A comparison between the productivity of the evergreen needle pine(Pinus densiflora) and of the deciduous broad leaved oak(Quercus mongolica) stands, which is located near Choon-Chun city, Kangwon dist. have been established. The pine stand had a stand density of 938 trees per ha and oak stand had of 638 trees per ha. The diameter at breast height (D) and the height of tree (H) of each tree were measured in sample plot of 800$m^2$. Twelve standard sample trees chose from the sample area felled down, and then weighed the stem, branches and leaves separately, according to both the stratified clip technique and the stem analysis.
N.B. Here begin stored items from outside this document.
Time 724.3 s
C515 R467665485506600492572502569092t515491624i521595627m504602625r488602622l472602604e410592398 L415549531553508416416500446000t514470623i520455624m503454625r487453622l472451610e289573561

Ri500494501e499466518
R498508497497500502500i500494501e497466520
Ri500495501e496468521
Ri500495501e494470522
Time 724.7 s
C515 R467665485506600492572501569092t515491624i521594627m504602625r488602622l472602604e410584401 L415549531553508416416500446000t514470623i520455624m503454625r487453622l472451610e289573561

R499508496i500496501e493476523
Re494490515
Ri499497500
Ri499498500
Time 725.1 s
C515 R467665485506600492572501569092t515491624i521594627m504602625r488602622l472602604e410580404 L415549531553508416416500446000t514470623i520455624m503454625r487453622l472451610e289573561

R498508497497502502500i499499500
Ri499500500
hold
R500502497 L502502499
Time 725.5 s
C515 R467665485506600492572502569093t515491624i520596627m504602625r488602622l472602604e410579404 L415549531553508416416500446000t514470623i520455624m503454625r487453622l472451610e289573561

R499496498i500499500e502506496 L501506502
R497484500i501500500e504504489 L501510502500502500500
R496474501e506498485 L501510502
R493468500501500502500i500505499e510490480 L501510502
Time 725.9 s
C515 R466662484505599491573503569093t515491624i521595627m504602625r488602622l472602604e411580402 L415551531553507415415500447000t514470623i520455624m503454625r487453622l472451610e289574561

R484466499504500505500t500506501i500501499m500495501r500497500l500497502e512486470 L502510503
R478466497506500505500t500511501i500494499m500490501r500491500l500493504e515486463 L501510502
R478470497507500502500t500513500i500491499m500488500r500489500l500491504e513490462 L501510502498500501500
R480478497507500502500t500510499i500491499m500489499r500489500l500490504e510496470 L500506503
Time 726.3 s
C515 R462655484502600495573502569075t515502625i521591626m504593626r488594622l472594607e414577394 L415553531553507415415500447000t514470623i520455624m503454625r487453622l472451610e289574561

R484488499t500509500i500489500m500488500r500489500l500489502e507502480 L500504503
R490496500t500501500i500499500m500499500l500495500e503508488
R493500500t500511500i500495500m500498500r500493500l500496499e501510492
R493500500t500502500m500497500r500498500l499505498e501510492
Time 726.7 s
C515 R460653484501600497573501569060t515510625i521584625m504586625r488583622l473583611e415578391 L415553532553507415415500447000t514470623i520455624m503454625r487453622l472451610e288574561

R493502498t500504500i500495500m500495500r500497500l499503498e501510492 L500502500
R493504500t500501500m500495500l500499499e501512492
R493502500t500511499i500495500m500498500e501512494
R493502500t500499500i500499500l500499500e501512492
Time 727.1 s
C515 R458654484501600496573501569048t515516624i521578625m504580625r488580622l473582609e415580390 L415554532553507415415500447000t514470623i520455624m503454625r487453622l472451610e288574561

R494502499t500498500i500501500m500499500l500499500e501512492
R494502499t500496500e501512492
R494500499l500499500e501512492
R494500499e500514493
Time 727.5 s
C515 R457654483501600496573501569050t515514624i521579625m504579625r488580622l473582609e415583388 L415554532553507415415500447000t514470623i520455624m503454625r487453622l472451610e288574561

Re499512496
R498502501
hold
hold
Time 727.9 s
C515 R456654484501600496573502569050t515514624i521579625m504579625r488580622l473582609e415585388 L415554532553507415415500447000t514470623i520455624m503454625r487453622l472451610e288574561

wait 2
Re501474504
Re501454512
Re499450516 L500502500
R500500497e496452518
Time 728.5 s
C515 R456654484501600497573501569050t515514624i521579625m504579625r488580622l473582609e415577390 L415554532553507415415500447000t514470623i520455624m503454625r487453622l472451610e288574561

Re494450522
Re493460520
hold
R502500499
The vertical distribution of photosynthetic system was arranged effectively for high productivity in the productive structure of both trees. The allometric relation between D2H and dry weight of stem (Ws), branches (Wb) and leaves (Wl) of pine were approximated by log Ws=0.6212 log D2H-0.5383 log Wb=0.4681 log D2H-0.7236 log Wl=0.2582 log D2H-5.1567 and those of oak were approximated by log Ws=0.5125 log D2H＋0.0231 log Wb=0.5125 log D2H-0.3755 log Wl=0.8721 log D2H-2.9710 From the above, the standing crops of pine and oak in the sample area were estimated to be as much as 38.83ton and 48.11 ton of dry matter, above ground, per ha, respectively. Annual net production as the sum of the biomass newly formed during one year was appraised at 12.66ton/ha.yr in pine stand and at 8.74 ton/ha.yr in oak. The reason of high productivity of pine stand compared with oak might be resulted from much more about 4 times of the amount of the photosynthetic system, but less non-photosynthetic one of pine than those of oak. To increase the productivity of the forest stands investigated it was necessary to make densly a stand density, to be abundant in the inorganic nutrients and to preserve much water in soil to conserve the litters.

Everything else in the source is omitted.